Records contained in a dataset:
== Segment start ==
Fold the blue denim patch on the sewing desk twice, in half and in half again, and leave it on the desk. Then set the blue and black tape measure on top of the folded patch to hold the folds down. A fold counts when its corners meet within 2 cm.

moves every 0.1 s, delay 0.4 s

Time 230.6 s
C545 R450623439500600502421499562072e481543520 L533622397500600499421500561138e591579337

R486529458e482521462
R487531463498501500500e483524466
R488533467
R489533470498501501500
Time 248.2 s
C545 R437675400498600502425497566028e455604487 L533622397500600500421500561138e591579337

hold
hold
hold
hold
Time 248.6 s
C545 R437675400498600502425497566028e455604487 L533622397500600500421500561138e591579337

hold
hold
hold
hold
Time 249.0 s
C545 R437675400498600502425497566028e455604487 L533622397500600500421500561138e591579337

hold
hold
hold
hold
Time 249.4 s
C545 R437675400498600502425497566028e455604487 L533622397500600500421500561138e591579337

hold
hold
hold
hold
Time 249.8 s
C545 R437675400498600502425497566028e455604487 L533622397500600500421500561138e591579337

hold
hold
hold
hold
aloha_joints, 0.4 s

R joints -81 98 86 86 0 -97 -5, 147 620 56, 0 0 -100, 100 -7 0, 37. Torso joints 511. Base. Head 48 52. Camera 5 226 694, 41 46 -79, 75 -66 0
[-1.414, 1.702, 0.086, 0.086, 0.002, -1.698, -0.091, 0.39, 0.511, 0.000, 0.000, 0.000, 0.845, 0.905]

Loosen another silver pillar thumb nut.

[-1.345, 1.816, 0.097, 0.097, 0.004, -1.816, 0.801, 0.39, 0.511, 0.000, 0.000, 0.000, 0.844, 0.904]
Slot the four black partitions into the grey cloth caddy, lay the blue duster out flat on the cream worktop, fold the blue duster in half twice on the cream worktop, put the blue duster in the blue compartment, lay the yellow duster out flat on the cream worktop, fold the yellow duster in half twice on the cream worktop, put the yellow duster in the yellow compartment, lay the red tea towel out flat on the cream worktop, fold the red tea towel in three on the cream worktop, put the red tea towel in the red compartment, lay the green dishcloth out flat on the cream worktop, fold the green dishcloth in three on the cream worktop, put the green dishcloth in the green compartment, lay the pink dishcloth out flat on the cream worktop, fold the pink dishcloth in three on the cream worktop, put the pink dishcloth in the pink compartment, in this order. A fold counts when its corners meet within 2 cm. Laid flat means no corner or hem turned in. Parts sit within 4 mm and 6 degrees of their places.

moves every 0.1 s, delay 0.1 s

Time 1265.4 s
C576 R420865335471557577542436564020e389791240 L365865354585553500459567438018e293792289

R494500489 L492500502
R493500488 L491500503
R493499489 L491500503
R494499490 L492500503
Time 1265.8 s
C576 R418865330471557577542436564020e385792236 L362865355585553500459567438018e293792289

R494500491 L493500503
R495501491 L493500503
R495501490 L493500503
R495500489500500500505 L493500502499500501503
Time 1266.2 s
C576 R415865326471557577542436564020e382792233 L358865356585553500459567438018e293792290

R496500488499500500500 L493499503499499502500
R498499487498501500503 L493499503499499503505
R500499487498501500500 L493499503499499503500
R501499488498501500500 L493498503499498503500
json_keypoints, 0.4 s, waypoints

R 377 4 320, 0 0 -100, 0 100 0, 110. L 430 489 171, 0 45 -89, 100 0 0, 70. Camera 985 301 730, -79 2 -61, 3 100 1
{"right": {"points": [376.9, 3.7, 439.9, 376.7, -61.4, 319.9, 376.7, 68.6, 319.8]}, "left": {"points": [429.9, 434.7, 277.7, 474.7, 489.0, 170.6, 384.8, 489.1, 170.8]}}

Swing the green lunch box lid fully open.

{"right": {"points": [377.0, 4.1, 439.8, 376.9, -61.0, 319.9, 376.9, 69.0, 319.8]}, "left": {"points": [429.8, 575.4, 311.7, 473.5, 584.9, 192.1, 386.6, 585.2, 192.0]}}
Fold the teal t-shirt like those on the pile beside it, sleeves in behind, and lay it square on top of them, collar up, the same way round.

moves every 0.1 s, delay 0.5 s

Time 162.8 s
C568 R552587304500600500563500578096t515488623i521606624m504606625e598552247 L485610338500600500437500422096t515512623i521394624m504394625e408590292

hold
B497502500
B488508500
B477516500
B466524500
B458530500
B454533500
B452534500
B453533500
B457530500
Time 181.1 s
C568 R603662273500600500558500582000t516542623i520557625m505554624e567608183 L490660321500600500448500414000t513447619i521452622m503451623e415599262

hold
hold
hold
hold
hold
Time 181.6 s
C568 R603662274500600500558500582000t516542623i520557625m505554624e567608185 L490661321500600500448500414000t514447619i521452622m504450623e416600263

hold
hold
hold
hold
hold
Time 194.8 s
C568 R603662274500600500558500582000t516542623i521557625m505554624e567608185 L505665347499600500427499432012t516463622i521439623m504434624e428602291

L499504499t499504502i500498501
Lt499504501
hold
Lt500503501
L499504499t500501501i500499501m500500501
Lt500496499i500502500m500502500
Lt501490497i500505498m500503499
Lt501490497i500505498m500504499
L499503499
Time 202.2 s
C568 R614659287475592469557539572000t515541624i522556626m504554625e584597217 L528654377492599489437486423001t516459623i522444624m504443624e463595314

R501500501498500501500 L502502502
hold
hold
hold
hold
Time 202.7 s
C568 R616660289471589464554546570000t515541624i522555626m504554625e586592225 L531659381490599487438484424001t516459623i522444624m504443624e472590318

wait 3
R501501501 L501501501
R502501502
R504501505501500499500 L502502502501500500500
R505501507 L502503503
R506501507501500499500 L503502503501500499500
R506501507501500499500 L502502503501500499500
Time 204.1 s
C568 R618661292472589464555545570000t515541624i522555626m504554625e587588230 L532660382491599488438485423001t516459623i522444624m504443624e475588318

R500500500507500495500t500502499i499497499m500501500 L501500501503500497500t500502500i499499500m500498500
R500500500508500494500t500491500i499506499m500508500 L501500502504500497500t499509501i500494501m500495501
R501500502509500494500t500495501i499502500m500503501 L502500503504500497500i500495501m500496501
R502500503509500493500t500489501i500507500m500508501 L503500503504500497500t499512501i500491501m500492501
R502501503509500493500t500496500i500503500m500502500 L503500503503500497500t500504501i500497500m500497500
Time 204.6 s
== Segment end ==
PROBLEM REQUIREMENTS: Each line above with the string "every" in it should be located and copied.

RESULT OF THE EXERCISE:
moves every 0.1 s, delay 0.4 s
moves every 0.1 s, delay 0.1 s
moves every 0.1 s, delay 0.5 s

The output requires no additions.